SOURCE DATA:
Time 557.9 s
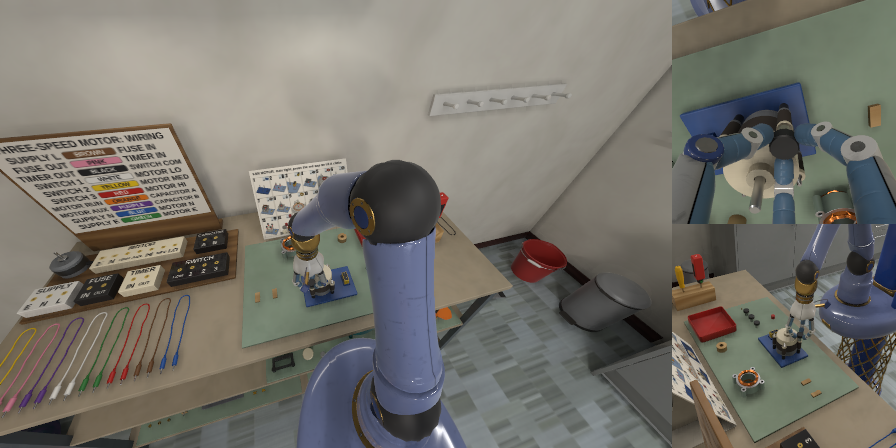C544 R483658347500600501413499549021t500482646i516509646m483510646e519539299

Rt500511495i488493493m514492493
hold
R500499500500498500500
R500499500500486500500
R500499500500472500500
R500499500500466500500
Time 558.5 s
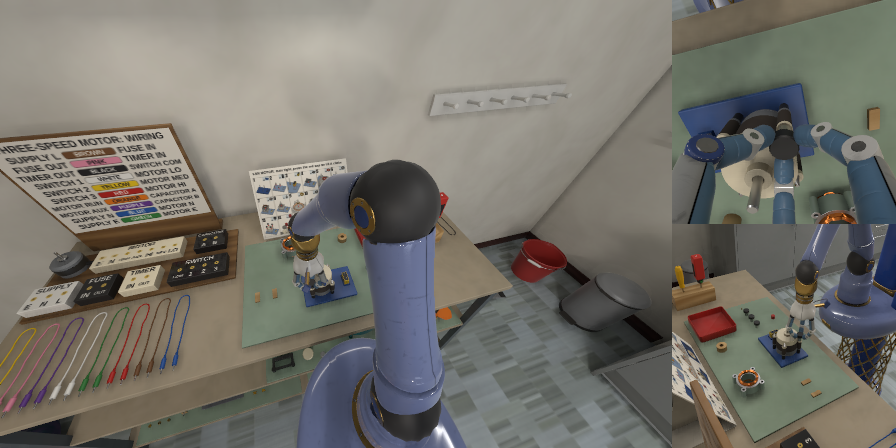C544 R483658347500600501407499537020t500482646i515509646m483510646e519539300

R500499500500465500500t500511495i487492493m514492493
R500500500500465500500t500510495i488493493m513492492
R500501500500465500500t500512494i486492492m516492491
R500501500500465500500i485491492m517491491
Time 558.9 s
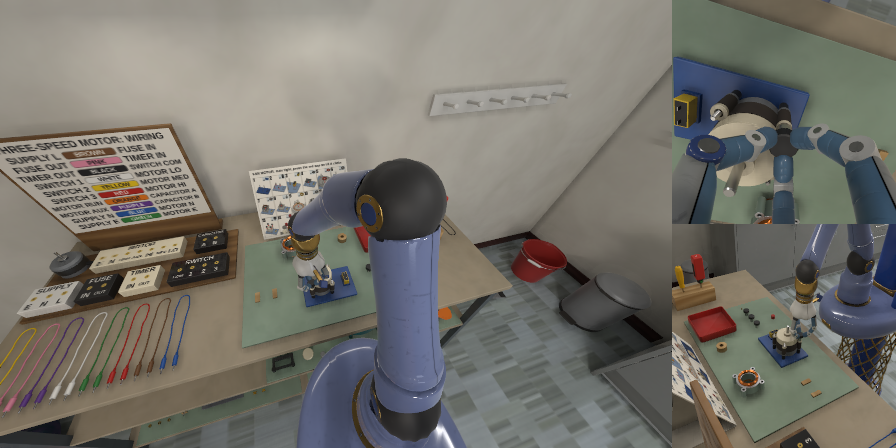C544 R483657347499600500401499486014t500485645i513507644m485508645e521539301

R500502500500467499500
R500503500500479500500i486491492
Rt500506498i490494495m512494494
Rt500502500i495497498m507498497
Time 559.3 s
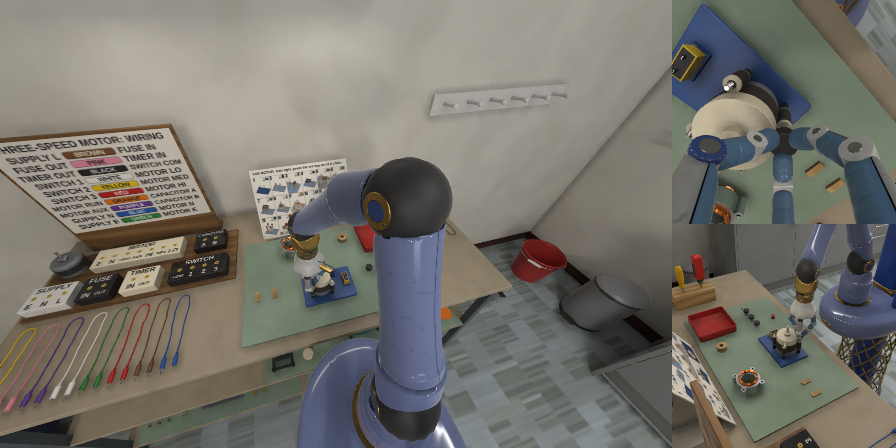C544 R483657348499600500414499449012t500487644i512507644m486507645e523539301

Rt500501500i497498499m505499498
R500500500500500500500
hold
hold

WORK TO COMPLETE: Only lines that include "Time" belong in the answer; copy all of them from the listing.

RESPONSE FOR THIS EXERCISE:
Time 557.9 s
Time 558.5 s
Time 558.9 s
Time 559.3 s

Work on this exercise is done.